Face recognition systems are becoming popular in most of the applications ranging from gaming to surveillance. Conventionally, 2D cameras are used in face recognition applications and hence 2D face recognition algorithms are employed. However, it has become very easy to obtain 3D camera at cheaper cost, now days. It is interesting to see how 3D camera information can be used to overcome the challenges faced by conventional 2D face algorithms. Recently Creative Labs launched Senz3D camera which outputs the RGB and depth images with misalignment in object present in them. To overcome this, we proposed two algorithms in this paper. It is found that these algorithms have improved the recognition performance significantly. We also explored the various feature representations for the fusion of RGB and depth face ROIs. The fusion of RGB and depth ROIs representation is achieved at matching score level with nearest neighbor classifier. It is observed that among all combinations of feature representations for RGB and depth images, two methods, HOG (RGB) +LDA (Depth) and LBP (RGB) +LDA (Depth), have performed better for fusion system.Additionally, the fusion can play more critical role in the situations where light is not present in vicinity by adaptively increasing the fusion weight associated with depth information.


2D Face; 3D Face; RGB-D camera; Face Recognition; Fusion; Depth image.


The importance of face recognition systems is well known in various areas of applications such as e-governance, surveillance, border-security, office-attendance systems etc. Recently, face biometric systems are embedded into mobile, desktop and dedicated hardware machines installed at indoor or outdoor locations. The applications ranging from gaming to surveillance can use camera based face recognition systems. Seeing the importance of these systems, it is very important to have reliable and robust performance from face recognition system.
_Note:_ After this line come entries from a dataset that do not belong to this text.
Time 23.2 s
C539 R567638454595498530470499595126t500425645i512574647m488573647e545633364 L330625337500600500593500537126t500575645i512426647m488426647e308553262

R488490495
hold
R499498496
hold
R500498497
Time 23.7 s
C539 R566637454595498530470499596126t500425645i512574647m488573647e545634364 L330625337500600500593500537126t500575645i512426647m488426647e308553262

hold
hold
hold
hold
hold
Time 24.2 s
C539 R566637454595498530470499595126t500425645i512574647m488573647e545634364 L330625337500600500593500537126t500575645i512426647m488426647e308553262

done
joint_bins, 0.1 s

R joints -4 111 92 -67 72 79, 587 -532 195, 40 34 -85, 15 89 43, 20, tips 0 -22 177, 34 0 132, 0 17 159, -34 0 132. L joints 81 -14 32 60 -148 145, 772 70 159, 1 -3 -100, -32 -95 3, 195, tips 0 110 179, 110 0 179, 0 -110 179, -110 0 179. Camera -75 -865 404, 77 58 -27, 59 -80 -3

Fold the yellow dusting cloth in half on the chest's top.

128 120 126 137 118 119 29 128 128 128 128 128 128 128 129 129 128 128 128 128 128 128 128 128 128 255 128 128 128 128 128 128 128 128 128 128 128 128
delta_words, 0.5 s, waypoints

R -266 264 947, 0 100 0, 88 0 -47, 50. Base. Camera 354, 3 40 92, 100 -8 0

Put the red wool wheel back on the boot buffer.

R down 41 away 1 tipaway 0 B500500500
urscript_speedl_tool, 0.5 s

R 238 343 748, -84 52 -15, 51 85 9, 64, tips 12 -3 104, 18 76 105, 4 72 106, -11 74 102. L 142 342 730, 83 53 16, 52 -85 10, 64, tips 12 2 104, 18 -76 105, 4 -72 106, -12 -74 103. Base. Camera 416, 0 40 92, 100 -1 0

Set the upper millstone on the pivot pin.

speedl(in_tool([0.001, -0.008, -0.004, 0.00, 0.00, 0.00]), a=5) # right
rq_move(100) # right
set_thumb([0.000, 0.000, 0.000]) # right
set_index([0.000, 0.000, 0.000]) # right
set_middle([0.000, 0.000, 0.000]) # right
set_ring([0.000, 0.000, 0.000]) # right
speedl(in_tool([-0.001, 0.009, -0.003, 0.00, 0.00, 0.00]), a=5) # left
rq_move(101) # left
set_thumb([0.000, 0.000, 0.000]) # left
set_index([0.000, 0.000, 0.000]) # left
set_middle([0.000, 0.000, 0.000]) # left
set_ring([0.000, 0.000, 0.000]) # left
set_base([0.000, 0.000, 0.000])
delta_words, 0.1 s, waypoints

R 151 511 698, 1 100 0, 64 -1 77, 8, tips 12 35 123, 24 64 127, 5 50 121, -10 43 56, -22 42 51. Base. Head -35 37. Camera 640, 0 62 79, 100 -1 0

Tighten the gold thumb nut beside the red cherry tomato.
Covariates like non-uniform lighting and pose variations are challenges in making application commercially viable. To remove the effects of these covariates, researchers across the world are focusing towards making biometrics flawless. More recently, there is an easy availability of 3D cameras is observed. Thus, it is worth to study the effectiveness of 3D cameras to overcome the undesired effects due to illumination changes and pose variation.
The 3D camerawhich outputs RGB and range (depth) images is now easily available at cheaper cost [17]. Recently, 3D cameras with RGB-D information are launched from Microsoft (Kinect Sensor), ASUS and more recently from Creative Labs (Senz3D). Though, the conventional camera uses stereo matching calculation for determining the depth, the cameras, mentioned above, use technique of TOF (Time of Flight) using IR camera as shown in figure 1. The depth of image is created based on the physical principal that depth, distance between surface point and camera, is proportional to the time taken by pulse wave to travel from source-to-object-to-sensor. There are several algorithms successfully applied to 2D color based face recognition. The additional depth information to the 2D color images can improve the performance of face recognition system. Though, the overall structure of face of all human is same, there is intra-subject variations across the human subjects in terms of depth pattern at local regions of face. Due to depth information of object (Face) surface available in addition to the RGB image, face recognition algorithm can be made more efficient and robust as compared to the algorithm, where only RGB image is employed. The depth range of Creative Camera has been specified as a close range of 6 inch to 3.25 ft. Its frame rate is up to 30 fps and there is synchronization between depth and RGB image capture.Most of the study and results presented in existing literature is based on the image captured by Kinect sensor. Our study is different from this, in the sense we used close range RGB-D camera of Senz3D. To the best of our knowledge, there is no experimental study so far published in the literature with data samples acquired by Senz3D camera. In close range camera, small subject motion would be more visible in the images than that in mid-range images. Another difference with Creative 3D camera is that it has lower resolution as compared to the Kinect images. However, advantage with this 3D camera lies in its small size and hence more suitable for tablet and mobile devices. Applications like online banking, online registration, loyalty programs and call-centre security QA to continue the call; are few of lot many applications where Senz3D camera can be employed.
The fusion of RGB and depth face images for the face recognition is the main objective of this paper. While fusing the two sources, it is important to ensure face images are registered properly. In Senz3D camera, face ROI is not aligned between depth and RGB images. Thus, it is essential to find the face region in both images separately in order to have aligned face across them. This paper presents the study on the different approaches of face ROI align-and– extract step. The performance analysis of fusion system at matching score level with different feature representations like PCA, LDA, SIFT, Gabor, HOG and LBP is performed in this paper. These features were applied to both, RGB and depth images and explored the applicability of feature in different scenarios. The reaming part of the paper is organized as follows. In section II, the literature review is presented. In next section III, possible approaches of face ROI alignand- extract are described. In section IV, face recognition system and different features are elaborated. Experimental results are presented in section V and discussion over the results is covered in this section. Finally, paper is concluded with remarks in section VI.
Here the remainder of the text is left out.